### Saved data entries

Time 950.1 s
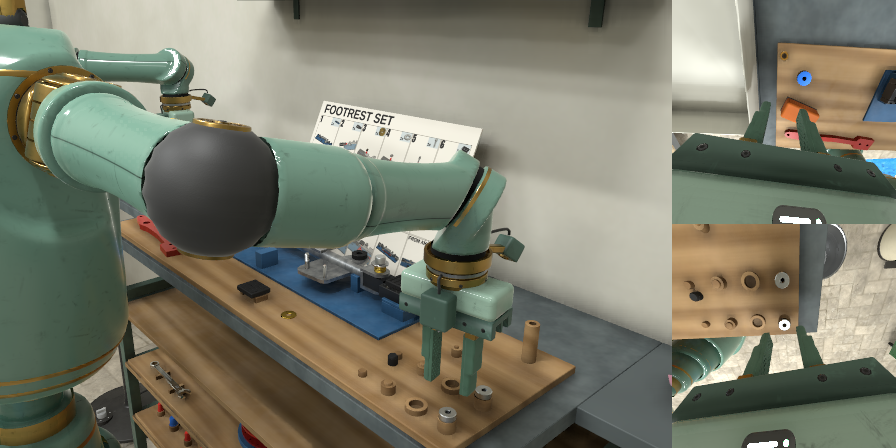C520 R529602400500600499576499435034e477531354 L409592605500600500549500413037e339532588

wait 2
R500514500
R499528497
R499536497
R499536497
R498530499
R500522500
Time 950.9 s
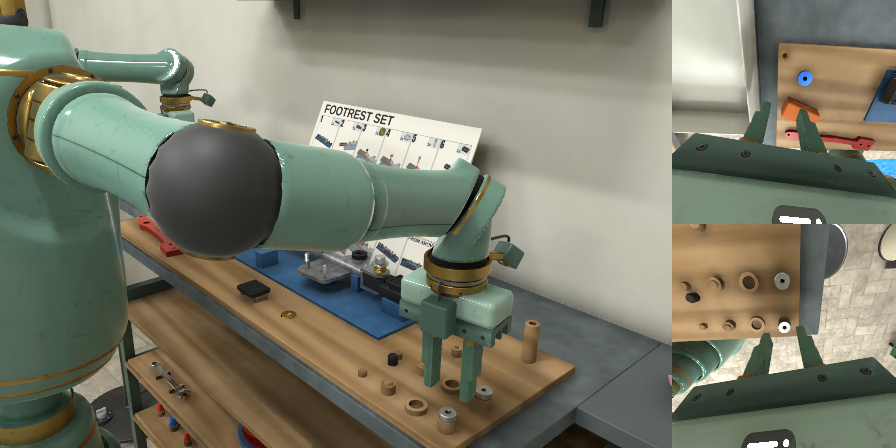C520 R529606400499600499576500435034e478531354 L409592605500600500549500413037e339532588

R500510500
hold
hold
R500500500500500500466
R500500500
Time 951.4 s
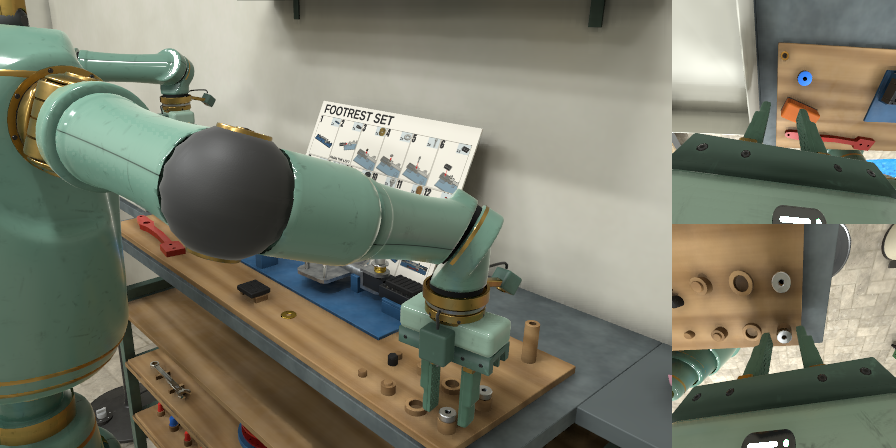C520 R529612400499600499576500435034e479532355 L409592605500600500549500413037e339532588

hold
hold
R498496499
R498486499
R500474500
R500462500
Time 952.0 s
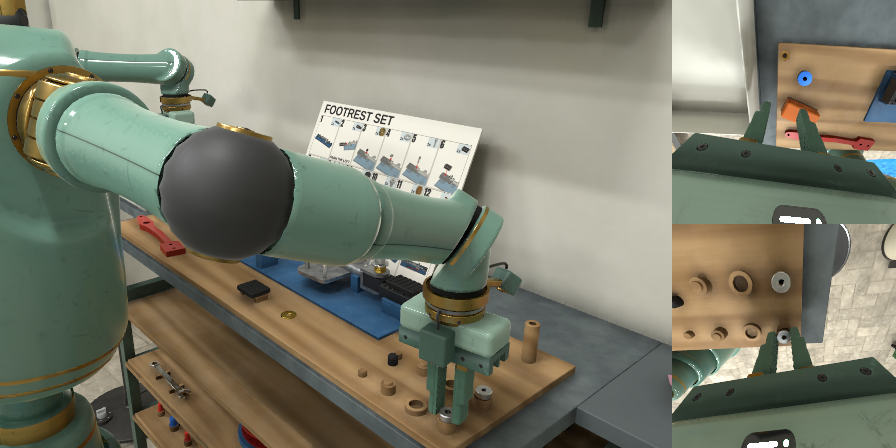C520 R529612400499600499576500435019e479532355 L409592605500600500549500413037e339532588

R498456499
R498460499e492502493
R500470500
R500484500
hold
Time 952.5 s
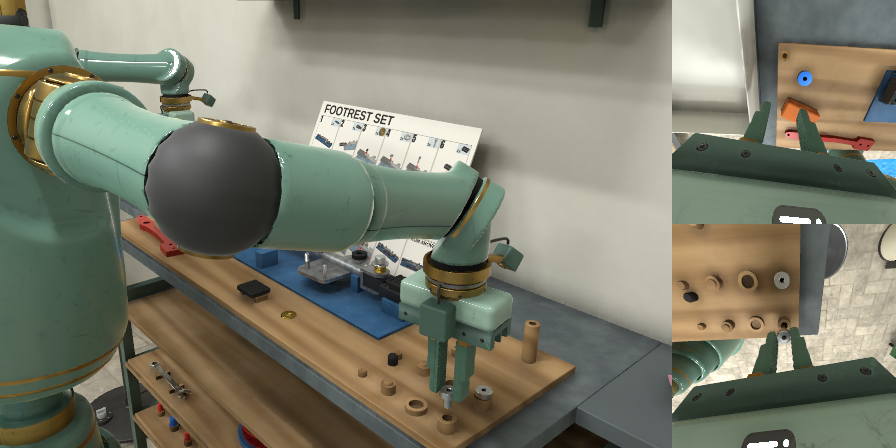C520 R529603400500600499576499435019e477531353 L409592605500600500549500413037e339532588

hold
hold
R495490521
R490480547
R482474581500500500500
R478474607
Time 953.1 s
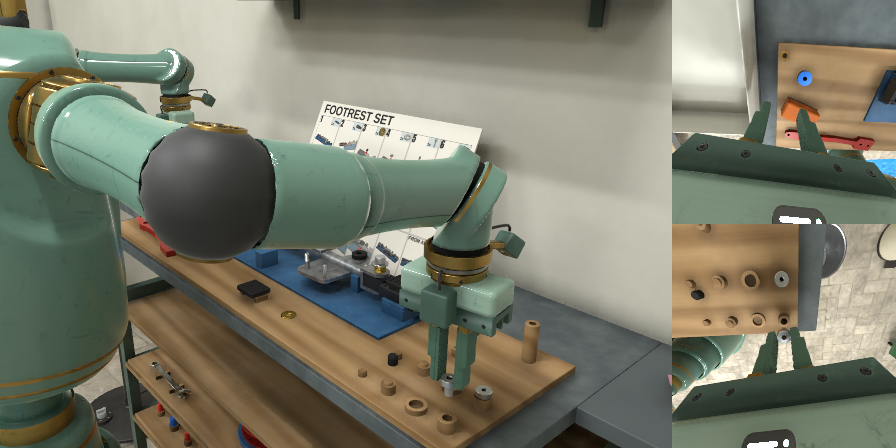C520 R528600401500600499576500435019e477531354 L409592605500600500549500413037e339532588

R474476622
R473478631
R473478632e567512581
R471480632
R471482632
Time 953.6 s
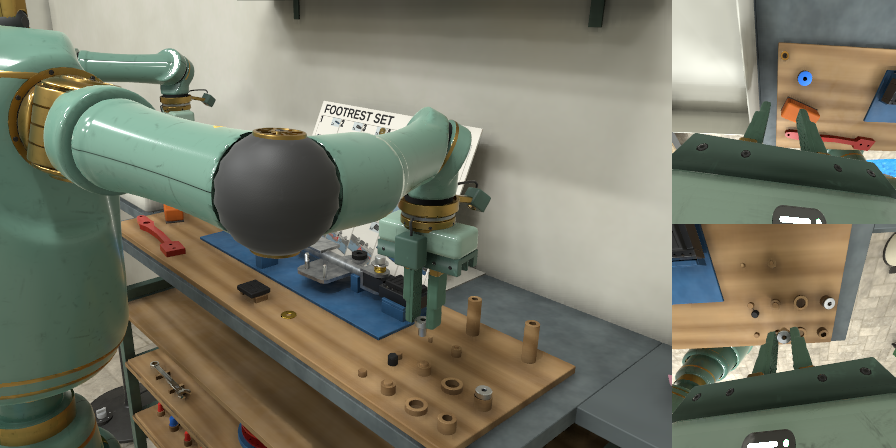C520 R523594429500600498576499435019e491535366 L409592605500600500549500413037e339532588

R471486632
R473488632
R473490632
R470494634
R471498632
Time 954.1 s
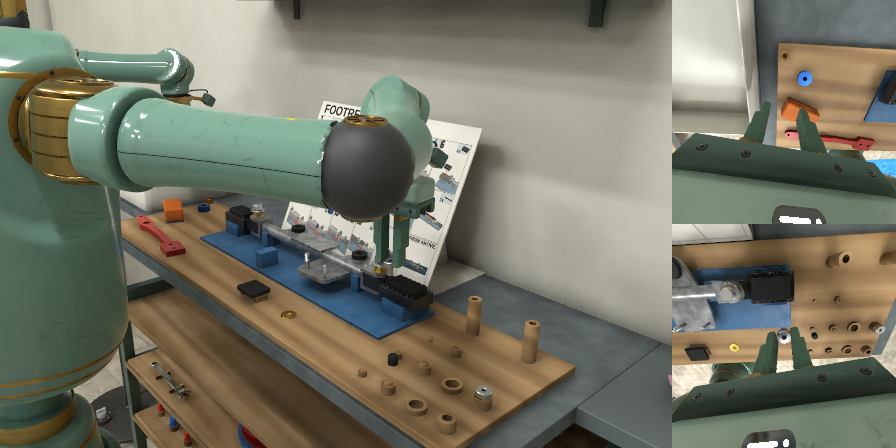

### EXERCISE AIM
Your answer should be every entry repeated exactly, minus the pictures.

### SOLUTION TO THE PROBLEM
Time 950.1 s
C520 R529602400500600499576499435034e477531354 L409592605500600500549500413037e339532588

wait 2
R500514500
R499528497
R499536497
R499536497
R498530499
R500522500
Time 950.9 s
C520 R529606400499600499576500435034e478531354 L409592605500600500549500413037e339532588

R500510500
hold
hold
R500500500500500500466
R500500500
Time 951.4 s
C520 R529612400499600499576500435034e479532355 L409592605500600500549500413037e339532588

hold
hold
R498496499
R498486499
R500474500
R500462500
Time 952.0 s
C520 R529612400499600499576500435019e479532355 L409592605500600500549500413037e339532588

R498456499
R498460499e492502493
R500470500
R500484500
hold
Time 952.5 s
C520 R529603400500600499576499435019e477531353 L409592605500600500549500413037e339532588

hold
hold
R495490521
R490480547
R482474581500500500500
R478474607
Time 953.1 s
C520 R528600401500600499576500435019e477531354 L409592605500600500549500413037e339532588

R474476622
R473478631
R473478632e567512581
R471480632
R471482632
Time 953.6 s
C520 R523594429500600498576499435019e491535366 L409592605500600500549500413037e339532588

R471486632
R473488632
R473490632
R470494634
R471498632
Time 954.1 s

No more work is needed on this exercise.